MINNEAPOLIS — "Say 'black!'" a member of the audience shouted at Bernie Sanders at a forum Friday as he tried to answer a question about reparations for slavery.
Sanders, who had just uttered the phrase "African American," looked frustrated.
"I said 'black' 50 times!" Sanders shouted into his microphone. "That's the 51st time."
The Black America Forum, hosted by Neighborhoods Organizing for Change, was billed by organizers as "a historic opportunity for communities that are usually overlooked on the campaign trail to have a conversation with a presidential candidate." The venue was not the Bern-feeling rally common to the Sanders campaign.
Minnesota Rep. Keith Ellison introduced Sanders, who gave a shortened version of his stump speech and then sat at a table with six local black activists and residents of the North Minneapolis neighborhood.
Native Americans in the audience, including famed American Indian Movement co-founder Clyde Bellecourt, took the floor to talk about native issues and economic problems.
Sanders was then pressed several times on the issue of reparations, specifically for black Americans and for slavery. Sanders' opposition to reparations raised a furor after Atlantic writer Ta-Nehisi Coates slammed him for it in print earlier this year. (Coates said he'll vote for Sanders earlier this week.)
Sanders addressed the issue directly after a woman rose and accused him of being "afraid to say the word 'black.'" The topic was Flint, Michigan, both Sanders and the questioner shared the view that poorer communities across the country face higher pollution rates.
"Every time we talk about black people, and us getting something for the systematic oppression and exploitation of our people we have to include every other person of color," she said. "Can you please talk about specifically black people and reparations?"
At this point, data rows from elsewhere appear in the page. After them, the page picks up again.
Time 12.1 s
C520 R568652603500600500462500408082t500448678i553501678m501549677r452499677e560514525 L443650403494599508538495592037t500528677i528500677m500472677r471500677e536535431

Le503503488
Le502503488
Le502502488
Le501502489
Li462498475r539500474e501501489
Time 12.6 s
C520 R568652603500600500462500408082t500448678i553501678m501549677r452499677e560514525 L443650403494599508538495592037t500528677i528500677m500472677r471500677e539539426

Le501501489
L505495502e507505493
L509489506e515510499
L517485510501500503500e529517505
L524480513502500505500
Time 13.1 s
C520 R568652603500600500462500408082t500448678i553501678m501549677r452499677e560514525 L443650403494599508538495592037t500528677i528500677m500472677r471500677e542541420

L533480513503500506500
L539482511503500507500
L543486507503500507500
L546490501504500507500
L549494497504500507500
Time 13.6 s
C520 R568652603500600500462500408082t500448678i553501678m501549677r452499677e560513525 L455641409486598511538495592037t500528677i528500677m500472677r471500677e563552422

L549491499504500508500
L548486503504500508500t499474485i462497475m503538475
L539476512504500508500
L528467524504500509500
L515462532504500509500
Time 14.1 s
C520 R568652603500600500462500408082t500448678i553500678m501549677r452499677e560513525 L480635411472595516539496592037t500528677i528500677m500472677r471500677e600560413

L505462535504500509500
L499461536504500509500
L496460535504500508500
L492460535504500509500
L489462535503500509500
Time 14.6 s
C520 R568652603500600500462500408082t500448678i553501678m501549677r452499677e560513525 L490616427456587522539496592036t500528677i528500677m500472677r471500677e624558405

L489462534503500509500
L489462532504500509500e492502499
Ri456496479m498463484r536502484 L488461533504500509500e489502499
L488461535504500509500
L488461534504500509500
The woman said her son suffers from asthma and other illnesses because her home is near a location where garbage is regularly burned. She said black Americans deserve a special restitution for slavery and its after effects.
Sanders fell back to his general take that economic inequality unites lower-income people.
"You and I may disagree about this. This is not just black, it is Latino and there are areas in America, more rural areas where it's white," he said. "I believe that in a country which has more income and wealth inequality than any other country, the time is long overdue to start investing in poor [communities.]"
"What I believe we should do is invest most heavily in those communities most in need," Sanders continued. "And when you have 35% of black children living in poverty, when you have half of the kids in this country in public schools on free and reduced lunches, when youth unemployment in the African American community is 51%, those are exactly the kinds of communities that you invest in."
The line got sustained applause from the audience.
Anthony Newby, executive director of Neighborhoods Organizing for Change — which sponsored the event — told BuzzFeed News afterward that the tone of the forum reflected a fear in the black community that government largess promised by candidates like Sanders will never make it to the black community.
If Sanders wants to convince black people he understands their frustrations, Newby said, he has to talk about how his plans will specifically put money into black communities — not reparations per se, but something close.
"He has not shied away from talking about race generally," Newby said. "But unless there's a deliberate strategy [to invest in black communities,] it simply won't happen."
"We didn't get to that tonight," Newby said. "But the campaign trail is long."